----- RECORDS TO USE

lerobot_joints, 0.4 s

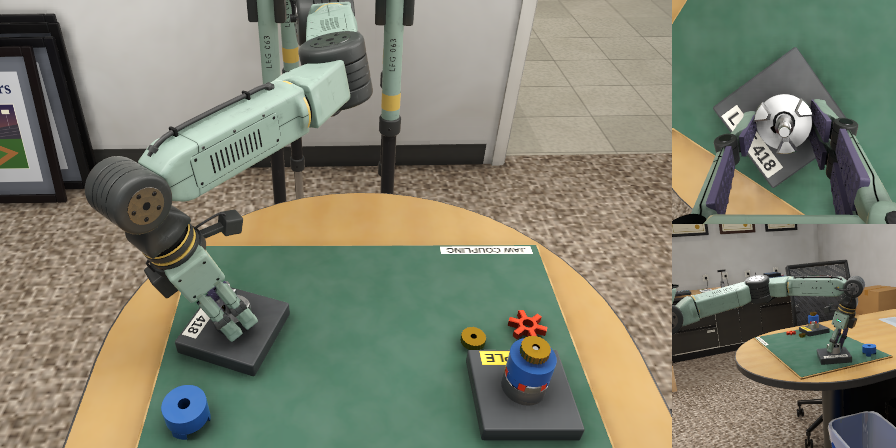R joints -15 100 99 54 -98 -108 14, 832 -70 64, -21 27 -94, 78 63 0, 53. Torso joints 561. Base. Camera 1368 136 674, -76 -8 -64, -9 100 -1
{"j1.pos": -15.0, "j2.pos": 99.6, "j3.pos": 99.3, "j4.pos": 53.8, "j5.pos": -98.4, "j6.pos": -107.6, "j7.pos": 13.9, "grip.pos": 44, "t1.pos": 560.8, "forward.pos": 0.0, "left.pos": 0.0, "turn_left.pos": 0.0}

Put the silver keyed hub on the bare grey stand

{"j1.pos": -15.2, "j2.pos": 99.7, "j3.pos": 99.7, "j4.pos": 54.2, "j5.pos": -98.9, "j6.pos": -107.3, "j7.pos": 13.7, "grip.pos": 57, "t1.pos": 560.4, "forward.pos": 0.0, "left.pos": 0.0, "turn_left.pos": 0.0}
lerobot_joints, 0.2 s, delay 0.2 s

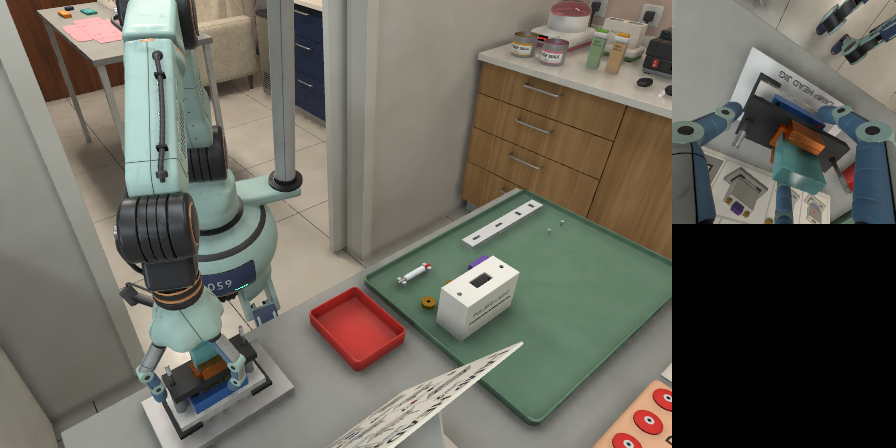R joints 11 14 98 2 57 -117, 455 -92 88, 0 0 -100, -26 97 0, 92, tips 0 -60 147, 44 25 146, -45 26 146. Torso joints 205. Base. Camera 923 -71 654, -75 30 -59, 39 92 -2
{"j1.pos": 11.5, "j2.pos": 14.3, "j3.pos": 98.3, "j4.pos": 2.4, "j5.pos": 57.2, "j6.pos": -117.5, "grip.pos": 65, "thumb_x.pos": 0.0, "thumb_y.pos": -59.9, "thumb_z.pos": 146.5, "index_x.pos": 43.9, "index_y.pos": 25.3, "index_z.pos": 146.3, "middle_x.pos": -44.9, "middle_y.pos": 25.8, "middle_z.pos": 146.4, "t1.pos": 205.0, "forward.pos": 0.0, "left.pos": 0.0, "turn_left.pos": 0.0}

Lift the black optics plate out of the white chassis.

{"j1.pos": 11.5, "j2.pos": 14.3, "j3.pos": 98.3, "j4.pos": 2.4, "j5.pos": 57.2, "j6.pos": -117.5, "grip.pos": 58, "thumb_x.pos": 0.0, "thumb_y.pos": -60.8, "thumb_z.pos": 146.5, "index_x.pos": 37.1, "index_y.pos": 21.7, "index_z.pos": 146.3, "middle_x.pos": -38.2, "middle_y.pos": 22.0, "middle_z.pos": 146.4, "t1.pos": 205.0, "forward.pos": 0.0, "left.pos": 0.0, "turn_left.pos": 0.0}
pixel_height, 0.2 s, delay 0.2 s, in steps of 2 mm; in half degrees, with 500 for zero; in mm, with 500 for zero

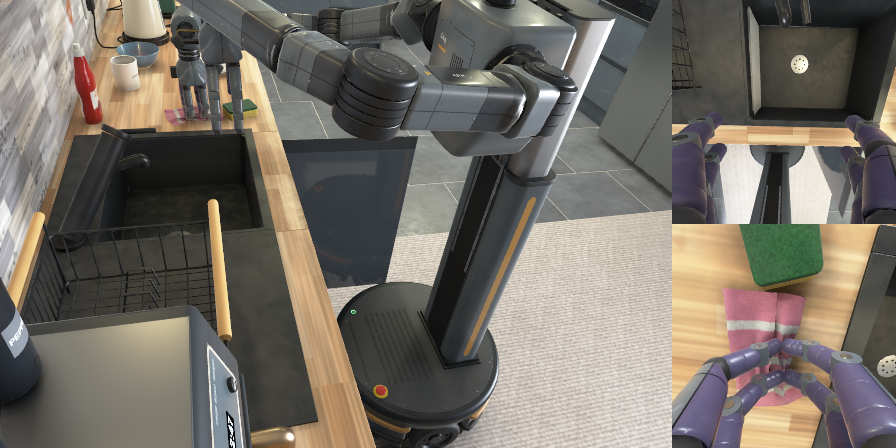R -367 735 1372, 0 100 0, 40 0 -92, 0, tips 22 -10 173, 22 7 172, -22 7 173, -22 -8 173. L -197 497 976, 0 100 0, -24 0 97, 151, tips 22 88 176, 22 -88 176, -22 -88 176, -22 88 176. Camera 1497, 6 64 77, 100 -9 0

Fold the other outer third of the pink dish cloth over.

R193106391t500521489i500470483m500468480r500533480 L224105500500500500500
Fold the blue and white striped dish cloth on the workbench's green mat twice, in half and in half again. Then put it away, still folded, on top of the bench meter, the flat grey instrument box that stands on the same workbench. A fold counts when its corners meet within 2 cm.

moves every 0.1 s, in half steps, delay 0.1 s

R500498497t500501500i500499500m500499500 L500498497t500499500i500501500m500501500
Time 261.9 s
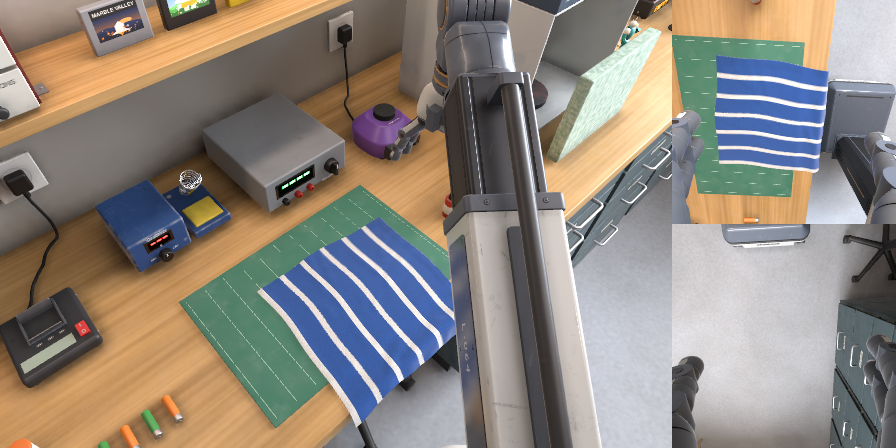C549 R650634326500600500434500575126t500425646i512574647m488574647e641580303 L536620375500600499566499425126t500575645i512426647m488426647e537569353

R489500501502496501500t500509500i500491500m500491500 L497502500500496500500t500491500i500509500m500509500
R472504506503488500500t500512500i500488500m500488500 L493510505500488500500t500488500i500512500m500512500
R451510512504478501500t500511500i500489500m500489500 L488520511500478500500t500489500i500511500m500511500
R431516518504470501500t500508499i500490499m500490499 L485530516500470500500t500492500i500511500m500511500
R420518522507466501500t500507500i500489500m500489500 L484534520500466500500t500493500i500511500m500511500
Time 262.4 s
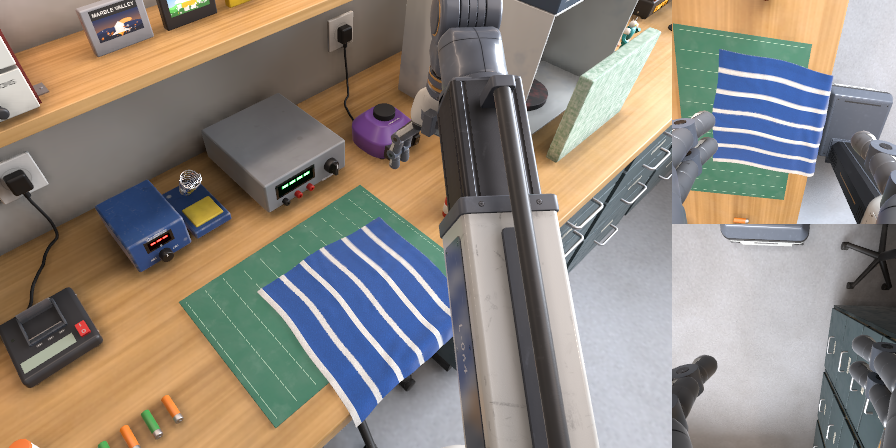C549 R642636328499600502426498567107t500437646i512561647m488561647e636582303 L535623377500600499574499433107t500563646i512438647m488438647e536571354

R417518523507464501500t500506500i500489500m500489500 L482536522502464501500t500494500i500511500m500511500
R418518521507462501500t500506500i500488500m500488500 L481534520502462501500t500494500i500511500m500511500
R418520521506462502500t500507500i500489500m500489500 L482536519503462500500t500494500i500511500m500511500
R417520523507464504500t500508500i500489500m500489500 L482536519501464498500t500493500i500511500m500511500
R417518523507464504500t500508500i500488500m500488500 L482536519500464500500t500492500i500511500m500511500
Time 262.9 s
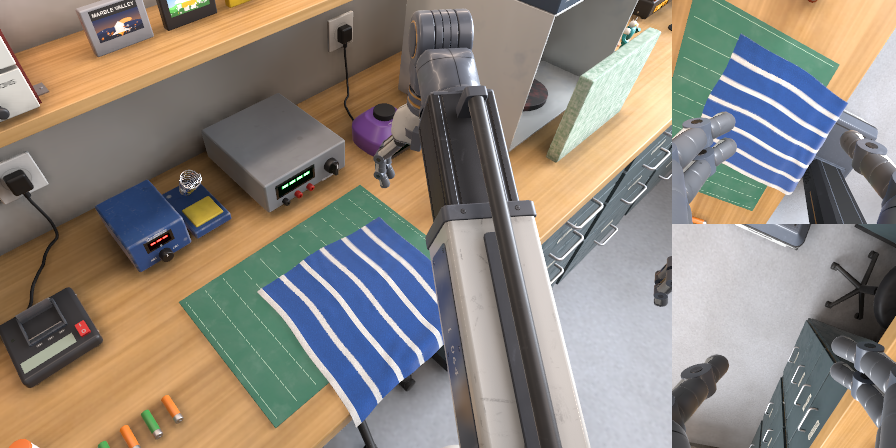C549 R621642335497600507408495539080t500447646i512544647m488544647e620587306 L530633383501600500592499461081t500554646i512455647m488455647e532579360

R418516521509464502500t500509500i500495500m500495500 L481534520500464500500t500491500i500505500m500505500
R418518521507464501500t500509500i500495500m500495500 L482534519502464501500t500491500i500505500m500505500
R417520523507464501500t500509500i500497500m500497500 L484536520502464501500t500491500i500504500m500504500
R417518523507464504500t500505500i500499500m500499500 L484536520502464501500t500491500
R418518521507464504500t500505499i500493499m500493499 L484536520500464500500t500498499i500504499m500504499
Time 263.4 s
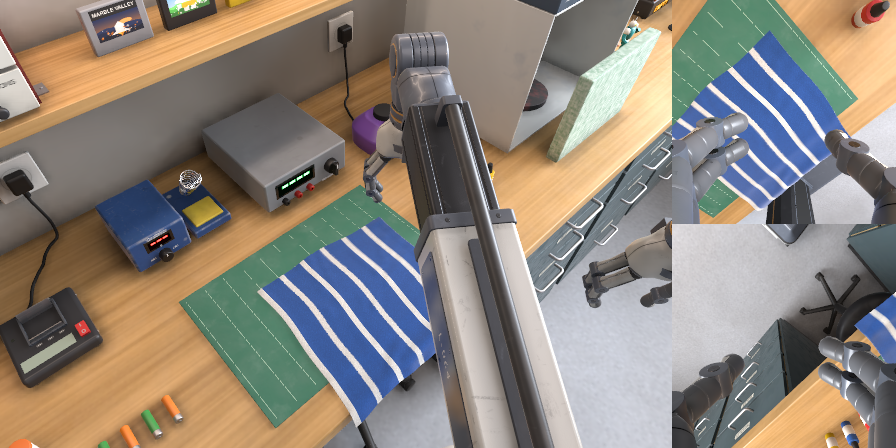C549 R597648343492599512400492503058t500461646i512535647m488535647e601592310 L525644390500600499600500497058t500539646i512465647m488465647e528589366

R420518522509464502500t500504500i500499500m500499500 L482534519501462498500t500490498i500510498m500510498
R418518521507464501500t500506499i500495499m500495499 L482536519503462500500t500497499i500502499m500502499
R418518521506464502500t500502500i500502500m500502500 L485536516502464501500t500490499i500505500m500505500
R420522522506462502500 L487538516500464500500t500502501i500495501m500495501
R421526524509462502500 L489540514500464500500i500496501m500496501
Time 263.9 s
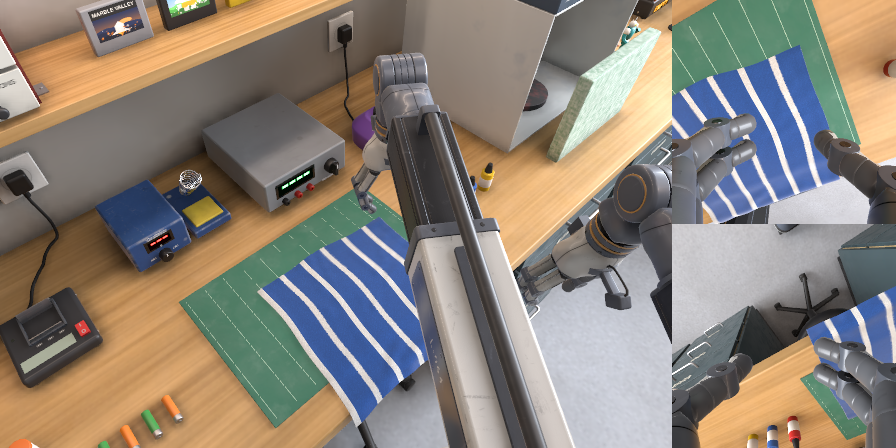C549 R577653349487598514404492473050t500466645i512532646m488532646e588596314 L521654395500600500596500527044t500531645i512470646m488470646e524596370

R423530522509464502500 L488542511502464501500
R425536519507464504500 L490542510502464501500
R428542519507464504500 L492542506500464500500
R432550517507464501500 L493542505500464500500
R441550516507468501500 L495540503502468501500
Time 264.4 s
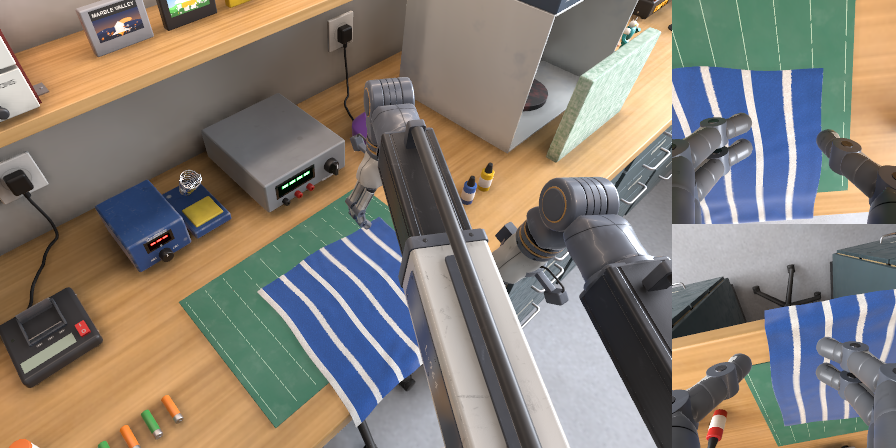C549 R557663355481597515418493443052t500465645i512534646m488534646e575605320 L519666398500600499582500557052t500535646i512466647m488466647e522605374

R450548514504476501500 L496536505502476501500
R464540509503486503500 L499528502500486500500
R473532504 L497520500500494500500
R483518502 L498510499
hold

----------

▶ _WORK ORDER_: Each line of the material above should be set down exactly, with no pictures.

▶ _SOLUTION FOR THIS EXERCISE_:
lerobot_joints, 0.4 s

R joints -15 100 99 54 -98 -108 14, 832 -70 64, -21 27 -94, 78 63 0, 53. Torso joints 561. Base. Camera 1368 136 674, -76 -8 -64, -9 100 -1
{"j1.pos": -15.0, "j2.pos": 99.6, "j3.pos": 99.3, "j4.pos": 53.8, "j5.pos": -98.4, "j6.pos": -107.6, "j7.pos": 13.9, "grip.pos": 44, "t1.pos": 560.8, "forward.pos": 0.0, "left.pos": 0.0, "turn_left.pos": 0.0}

Put the silver keyed hub on the bare grey stand

{"j1.pos": -15.2, "j2.pos": 99.7, "j3.pos": 99.7, "j4.pos": 54.2, "j5.pos": -98.9, "j6.pos": -107.3, "j7.pos": 13.7, "grip.pos": 57, "t1.pos": 560.4, "forward.pos": 0.0, "left.pos": 0.0, "turn_left.pos": 0.0}
lerobot_joints, 0.2 s, delay 0.2 s

R joints 11 14 98 2 57 -117, 455 -92 88, 0 0 -100, -26 97 0, 92, tips 0 -60 147, 44 25 146, -45 26 146. Torso joints 205. Base. Camera 923 -71 654, -75 30 -59, 39 92 -2
{"j1.pos": 11.5, "j2.pos": 14.3, "j3.pos": 98.3, "j4.pos": 2.4, "j5.pos": 57.2, "j6.pos": -117.5, "grip.pos": 65, "thumb_x.pos": 0.0, "thumb_y.pos": -59.9, "thumb_z.pos": 146.5, "index_x.pos": 43.9, "index_y.pos": 25.3, "index_z.pos": 146.3, "middle_x.pos": -44.9, "middle_y.pos": 25.8, "middle_z.pos": 146.4, "t1.pos": 205.0, "forward.pos": 0.0, "left.pos": 0.0, "turn_left.pos": 0.0}

Lift the black optics plate out of the white chassis.

{"j1.pos": 11.5, "j2.pos": 14.3, "j3.pos": 98.3, "j4.pos": 2.4, "j5.pos": 57.2, "j6.pos": -117.5, "grip.pos": 58, "thumb_x.pos": 0.0, "thumb_y.pos": -60.8, "thumb_z.pos": 146.5, "index_x.pos": 37.1, "index_y.pos": 21.7, "index_z.pos": 146.3, "middle_x.pos": -38.2, "middle_y.pos": 22.0, "middle_z.pos": 146.4, "t1.pos": 205.0, "forward.pos": 0.0, "left.pos": 0.0, "turn_left.pos": 0.0}
pixel_height, 0.2 s, delay 0.2 s, in steps of 2 mm; in half degrees, with 500 for zero; in mm, with 500 for zero

R -367 735 1372, 0 100 0, 40 0 -92, 0, tips 22 -10 173, 22 7 172, -22 7 173, -22 -8 173. L -197 497 976, 0 100 0, -24 0 97, 151, tips 22 88 176, 22 -88 176, -22 -88 176, -22 88 176. Camera 1497, 6 64 77, 100 -9 0

Fold the other outer third of the pink dish cloth over.

R193106391t500521489i500470483m500468480r500533480 L224105500500500500500
Fold the blue and white striped dish cloth on the workbench's green mat twice, in half and in half again. Then put it away, still folded, on top of the bench meter, the flat grey instrument box that stands on the same workbench. A fold counts when its corners meet within 2 cm.

moves every 0.1 s, in half steps, delay 0.1 s

R500498497t500501500i500499500m500499500 L500498497t500499500i500501500m500501500
Time 261.9 s
C549 R650634326500600500434500575126t500425646i512574647m488574647e641580303 L536620375500600499566499425126t500575645i512426647m488426647e537569353

R489500501502496501500t500509500i500491500m500491500 L497502500500496500500t500491500i500509500m500509500
R472504506503488500500t500512500i500488500m500488500 L493510505500488500500t500488500i500512500m500512500
R451510512504478501500t500511500i500489500m500489500 L488520511500478500500t500489500i500511500m500511500
R431516518504470501500t500508499i500490499m500490499 L485530516500470500500t500492500i500511500m500511500
R420518522507466501500t500507500i500489500m500489500 L484534520500466500500t500493500i500511500m500511500
Time 262.4 s
C549 R642636328499600502426498567107t500437646i512561647m488561647e636582303 L535623377500600499574499433107t500563646i512438647m488438647e536571354

R417518523507464501500t500506500i500489500m500489500 L482536522502464501500t500494500i500511500m500511500
R418518521507462501500t500506500i500488500m500488500 L481534520502462501500t500494500i500511500m500511500
R418520521506462502500t500507500i500489500m500489500 L482536519503462500500t500494500i500511500m500511500
R417520523507464504500t500508500i500489500m500489500 L482536519501464498500t500493500i500511500m500511500
R417518523507464504500t500508500i500488500m500488500 L482536519500464500500t500492500i500511500m500511500
Time 262.9 s
C549 R621642335497600507408495539080t500447646i512544647m488544647e620587306 L530633383501600500592499461081t500554646i512455647m488455647e532579360

R418516521509464502500t500509500i500495500m500495500 L481534520500464500500t500491500i500505500m500505500
R418518521507464501500t500509500i500495500m500495500 L482534519502464501500t500491500i500505500m500505500
R417520523507464501500t500509500i500497500m500497500 L484536520502464501500t500491500i500504500m500504500
R417518523507464504500t500505500i500499500m500499500 L484536520502464501500t500491500
R418518521507464504500t500505499i500493499m500493499 L484536520500464500500t500498499i500504499m500504499
Time 263.4 s
C549 R597648343492599512400492503058t500461646i512535647m488535647e601592310 L525644390500600499600500497058t500539646i512465647m488465647e528589366

R420518522509464502500t500504500i500499500m500499500 L482534519501462498500t500490498i500510498m500510498
R418518521507464501500t500506499i500495499m500495499 L482536519503462500500t500497499i500502499m500502499
R418518521506464502500t500502500i500502500m500502500 L485536516502464501500t500490499i500505500m500505500
R420522522506462502500 L487538516500464500500t500502501i500495501m500495501
R421526524509462502500 L489540514500464500500i500496501m500496501
Time 263.9 s
C549 R577653349487598514404492473050t500466645i512532646m488532646e588596314 L521654395500600500596500527044t500531645i512470646m488470646e524596370

R423530522509464502500 L488542511502464501500
R425536519507464504500 L490542510502464501500
R428542519507464504500 L492542506500464500500
R432550517507464501500 L493542505500464500500
R441550516507468501500 L495540503502468501500
Time 264.4 s
C549 R557663355481597515418493443052t500465645i512534646m488534646e575605320 L519666398500600499582500557052t500535646i512466647m488466647e522605374

R450548514504476501500 L496536505502476501500
R464540509503486503500 L499528502500486500500
R473532504 L497520500500494500500
R483518502 L498510499
hold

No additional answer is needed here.